でも、今の若い世代は柔軟ですよね。昔の関係などお構いなしに平気で繋がってっちゃいますから。ライバル会社っていう意識も、今の人達は持ってないんじゃないかな。

尾形
お客様も代替わりしていますからね。お互いにしがらみがないのでしょうね。
小川さん
そう。だから、早いうちに代替わりしたほうが会社のためにいいと思いますよ。いつまでも先代が居座っていたら、関係も広がりませんからね。

多角経営することで広がる可能性

小川さん
私がいつも言っているのは、商売を広く展開すること。クレーンだけではなく、運送や土木工事、リース業など多角的な経営をすることが生き残りの秘訣ですよ。ようやく今になって
運輸機工としての形になってきたのかなと思います。

ここまで会社が成長できたのは、地の利があったからではないでしょうか。ここが埼玉の田舎だったので、土地だけはあったのですよ。

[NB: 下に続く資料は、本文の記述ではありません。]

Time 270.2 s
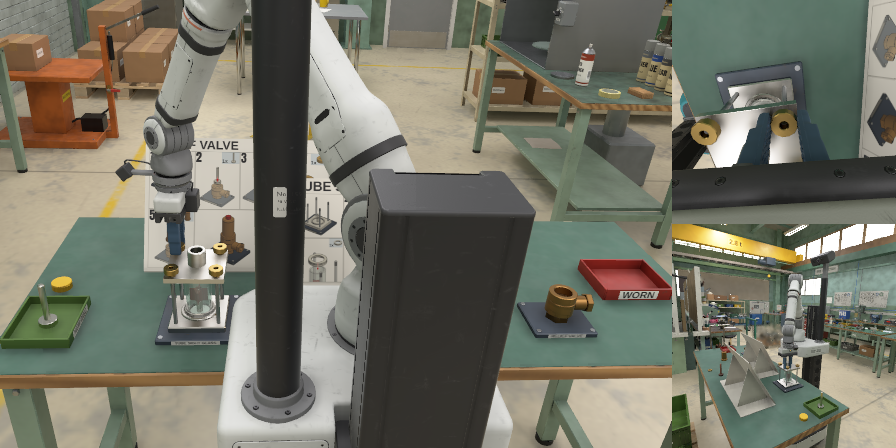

また、近隣には採石場やセメント工場が多かったのもよかったです。物資を運ぶのにクレーンが必要ですからね。

これが一般的な建築であれば100tのクレーンで十分ですが、プラントや橋梁になってくると規模が違いますからね。500t、700tというクラスが必要ですし、そのクレーンを運ぶための大きなトレーラーも必要になってきます。要は、ここには需要があったということです。

実は今の社長には、小川建機の運送部門を担う「小川トランスポート」という会社を24歳の時からやらせているのですよ。

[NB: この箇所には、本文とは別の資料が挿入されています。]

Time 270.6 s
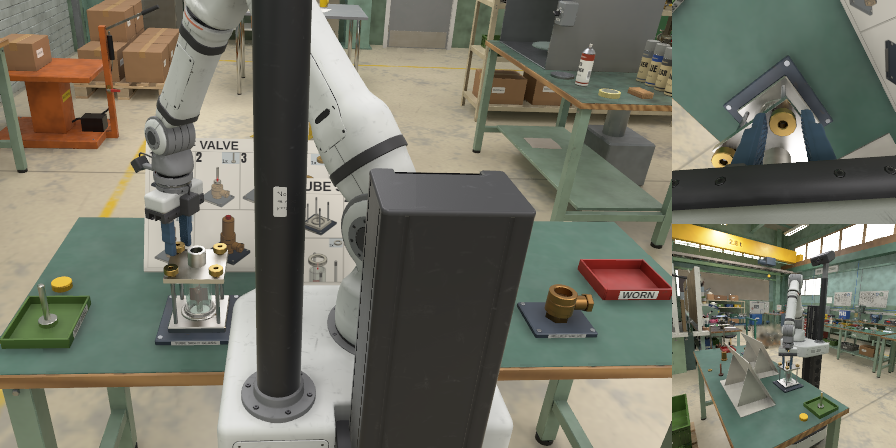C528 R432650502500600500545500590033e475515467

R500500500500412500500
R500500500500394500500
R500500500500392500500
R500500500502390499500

ですから、今回の事業承継は全くの経営の素人に引き継いだわけではなく、既に社長としての経験があってのことだったんです。

尾形
だからスムーズだったのですね!
小川さん
自分も23、4歳くらいで既に社長でしたからね。
しかし、事業承継ではグループ全体としての社長を「まとめて全部やれ」って引き継いだので、今までのようにはいかないんじゃないかな。彼にとっても試練だと思いますよ。

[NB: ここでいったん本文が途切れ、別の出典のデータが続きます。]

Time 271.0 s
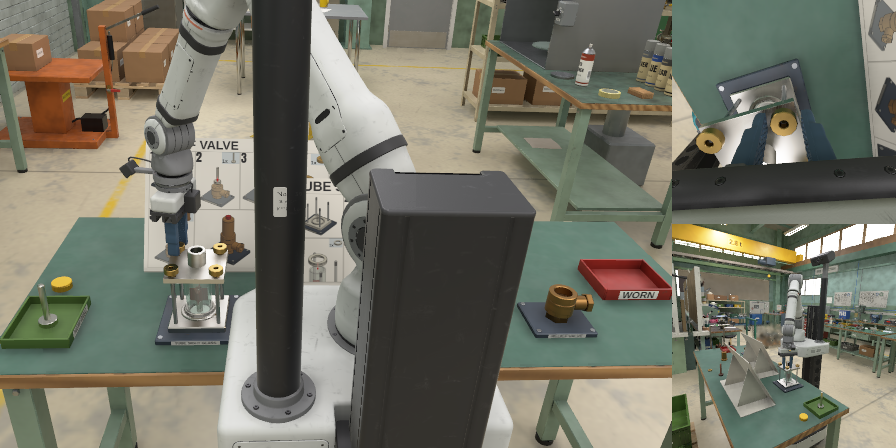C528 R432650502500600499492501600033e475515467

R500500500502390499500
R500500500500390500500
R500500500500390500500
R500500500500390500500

業務のIT化は課題。時流に乗って取り入れる柔軟さを持つこと

小川さん
子供のやり方にはあまり口は出さないようにしています(笑)。

親から見たら、子供はいつまでも子供ですが、やらせてみないと成長しないですからね。
いろいろと言いたくなりますけど、言ってもしょうがないですからね。しかし、自分の母親は103歳まで生きましたが、70歳の自分の息子に対していつまでも子供扱いしていましたよ(笑)。

尾形
なるほど。親としての葛藤もありますね。しかし、今は業務のIT化などもあるので、口を出すにも出せないですよね。勝手がわからないところもありますし。
小川さん
本当にそうですよ。何をやっているのかわからないところもあります。
今は業務の中でITを使いこなしている会社と使えていない会社、差が大きくなる一方ですよね。その辺は我々世代が苦手な部分なので、もう完全に委ねていますよ。
尾形
建設業はまだまだ遅れていますからね。いまだにFAXでやり取りしているところもありますし。
小川さん
ただでさえ、我々の業界は生き残りが大変ですからね。IT導入もそうですが多角経営しないと。クレーンだけだと弱いですからね。幸いにも小川建機はうまく時流に乗れたので、あとはおもしろおかしくやるだけですが(笑)

クレーン業界は弱い? 弱さゆえの戦略とは

尾形
小川建機ほどの会社でも、「生き残りが大変」と思うのですか?
小川さん
生き残りが大変というか、業種として立場が弱いと思いますよ。結局、頼まれないと出番がないですから。クレーンやレッカー屋は頼まれて現場に行って運ぶだけですからね。極端な話、会社間で取引などしていなくても、その日その時間さえ空いていればパッと仕事ができるのです。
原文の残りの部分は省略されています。